Effects of maternal antenatal treatment with two doses of azithromycin added to monthly sulfadoxine-pyrimethamine for the prevention of low birth weight in Burkina Faso: an open-label randomized controlled trial.

机构信息

Institut de Recherche en Sciences de La Santé/Direction Régionale du Centre Ouest (IRSS/DRCO), BP 18, Nanoro, Burkina Faso.

École de Santé Publique, Université Libre de Bruxelles. CP594, Route de Lennik 808, 1070, Brussels, Belgique.

出版信息

Malar J. 2023 Mar 17;22(1):101. doi: 10.1186/s12936-023-04530-5.

Abstract

BACKGROUND

Exposure during pregnancy to malaria and sexually-transmitted infections is associated with adverse birth outcomes including low birth weight (LBW). This study aimed at assessing if the adjunction of two doses of azithromycin to sulfadoxine-pyrimethamine for the intermittent preventive treatment of malaria in pregnancy can reduce LBW.

METHODS

A two parallel-groups, open-label randomized controlled trial involving pregnant women (16 to 35 years of age and 12 to 24 weeks of gestation as confirmed by last menstrual period or fundal height) was conducted in rural Burkina Faso. Women were assigned in a 1:1 ratio either to use azithromycin (1 g daily for 2 days) during the second and third trimesters of pregnancy plus monthly sulfadoxine-pyrimethamine (1500/75 mg) (SPAZ) (intervention) or to continue using a monthly sulfadoxine-pyrimethamine (1500/75 mg) (SP) (control). Primary outcome was a LBW (birth weight measured within 24 h after birth < 2500 g). Secondary outcomes including stillbirth, preterm birth or miscarriage are reported together with safety data.

RESULTS

A total of 992 pregnant women underwent randomization (496 per group) and 898 (90.5%) valid birth weights were available (450 in SPAZ and 448 in SP).
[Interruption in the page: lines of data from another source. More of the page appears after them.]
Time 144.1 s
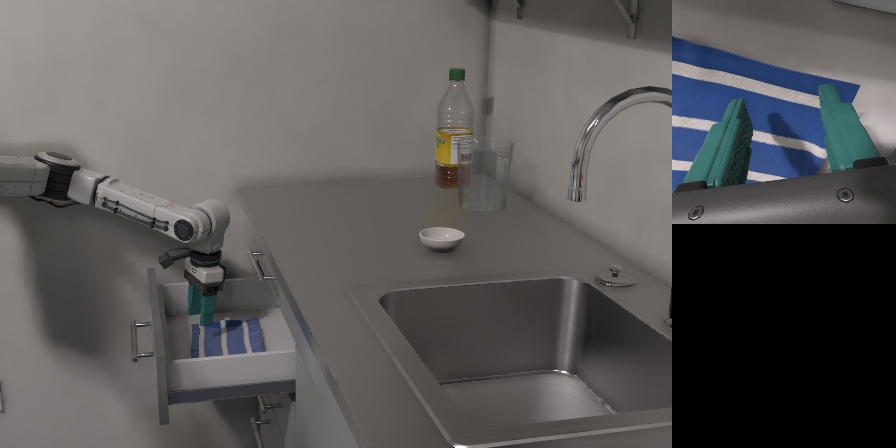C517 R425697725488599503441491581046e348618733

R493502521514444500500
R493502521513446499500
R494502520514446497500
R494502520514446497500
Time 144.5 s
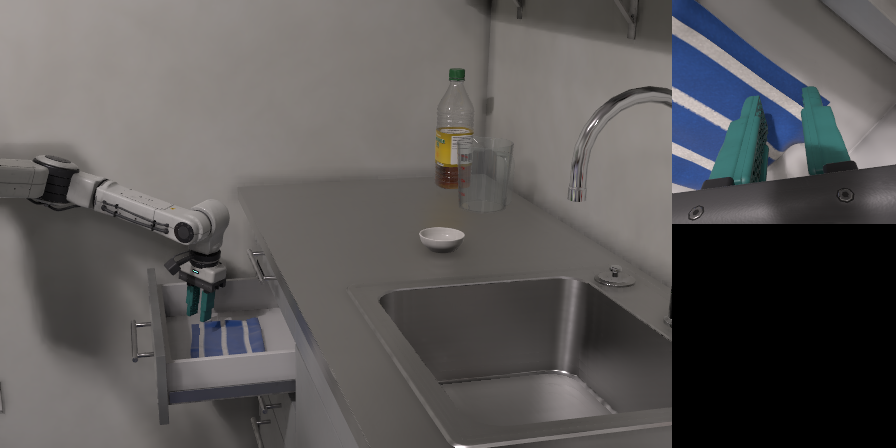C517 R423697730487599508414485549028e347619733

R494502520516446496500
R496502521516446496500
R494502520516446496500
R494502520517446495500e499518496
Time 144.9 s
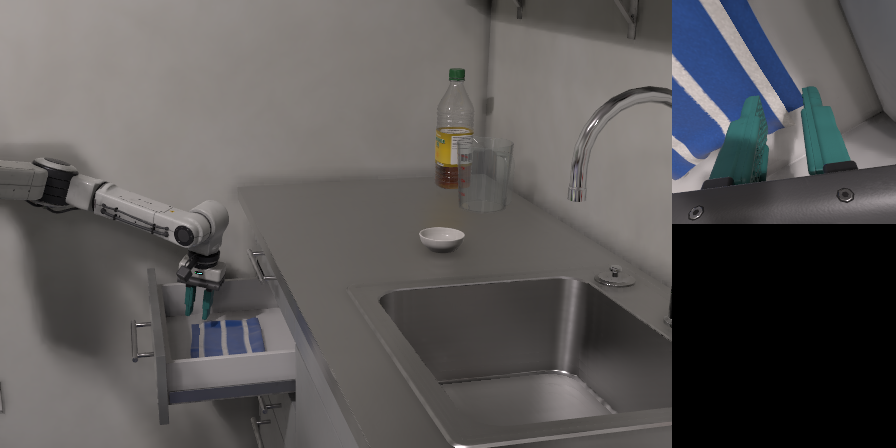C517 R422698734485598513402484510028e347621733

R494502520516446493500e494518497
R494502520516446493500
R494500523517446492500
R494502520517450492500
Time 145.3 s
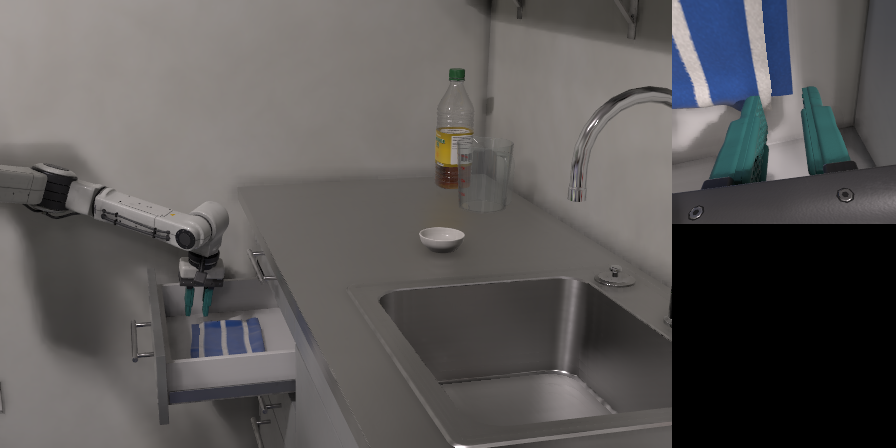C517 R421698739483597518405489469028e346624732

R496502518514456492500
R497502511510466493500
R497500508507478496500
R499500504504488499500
LBW incidence was 8.7% (39/450) in SPAZ and 9.4% (42/448) in controls (p-value = 0.79). Compared with controls, pregnant women with SPAZ showed a risk ratio (RR) of 1.16 (95% confidence interval (CI 0.64-2.08]) for preterm births, 0.75 (95% CI 0.17-3.35) for miscarriage and 0.64 (95% CI 0.25-1.64) for stillbirths. No treatment-related serious adverse events (SAEs) have been observed, and there was no significant difference in the number of SAEs (13.5% [67/496] in SPAZ, 16.7% [83/496] in SP, p-value = 0.18) or AEs (17.1% [85/496] in SPAZ, 18.8% [93/496] in SP, p-value = 0.56).

CONCLUSION

Adequate prevention regimen with monthly sulfadoxine-pyrimethamine given to all pregnant women has been proved to reduce the risk of LBW in malaria endemic areas. Adding azithromycin to the regimen does not offer further benefits, as far as women receive a malaria prevention regimen early enough during pregnancy. Trial registration Pan African Clinical Trial Registry ( https://pactr.samrc.ac.za/Search.aspx ): PACTR201808177464681. Registered 21 August 2018.

摘要

背景

孕妇在妊娠期间接触疟疾和性传播感染与不良出生结局有关,包括低出生体重(LBW)。本研究旨在评估在妊娠期间间歇性预防治疗疟疾时,添加两剂阿奇霉素是否可以降低 LBW。

方法

在布基纳法索农村进行了一项两平行组、开放性随机对照试验,纳入了 16 至 35 岁和 12 至 24 周妊娠的孕妇(末次月经或宫底高度确认)。孕妇按照 1:1 的比例随机分配,要么在妊娠的第二和第三个三个月使用阿奇霉素(每天 1 克,连续 2 天)加每月磺胺多辛-乙胺嘧啶(1500/75mg)(SPAZ)(干预),要么继续使用每月磺胺多辛-乙胺嘧啶(1500/75mg)(SP)(对照)。主要结局是 LBW(出生后 24 小时内测量的出生体重<2500g)。同时报告了包括死胎、早产或流产在内的次要结局以及安全性数据。

结果

共有 992 名孕妇接受了随机分组(每组 496 名),898 名(90.5%)有效出生体重可用(SPAZ 组 450 名,SP 组 448 名)。SPAZ 组 LBW 发生率为 8.7%(39/450),对照组为 9.4%(42/448)(p 值=0.79)。与对照组相比,SPAZ 组孕妇早产的风险比(RR)为 1.16(95%置信区间(CI)0.64-2.08]),流产的 RR 为 0.75(95% CI 0.17-3.35),死产的 RR 为 0.64(95% CI 0.25-1.64)。未观察到与治疗相关的严重不良事件(SAE),SAE 数量在 SPAZ 组为 13.5%(67/496),在 SP 组为 16.7%(83/496)(p 值=0.18),或不良事件(AE)在 SPAZ 组为 17.1%(85/496),在 SP 组为 18.8%(93/496)(p 值=0.56)。

结论

在疟疾流行地区,给予所有孕妇每月磺胺多辛-乙胺嘧啶的适当预防方案已被证明可降低 LBW 的风险。只要孕妇在妊娠早期接受疟疾预防方案,在方案中添加阿奇霉素并不能带来额外的益处。

试验注册

泛非临床研究登记处(https://pactr.samrc.ac.za/Search.aspx):PACTR201808177464681。于 2018 年 8 月 21 日注册。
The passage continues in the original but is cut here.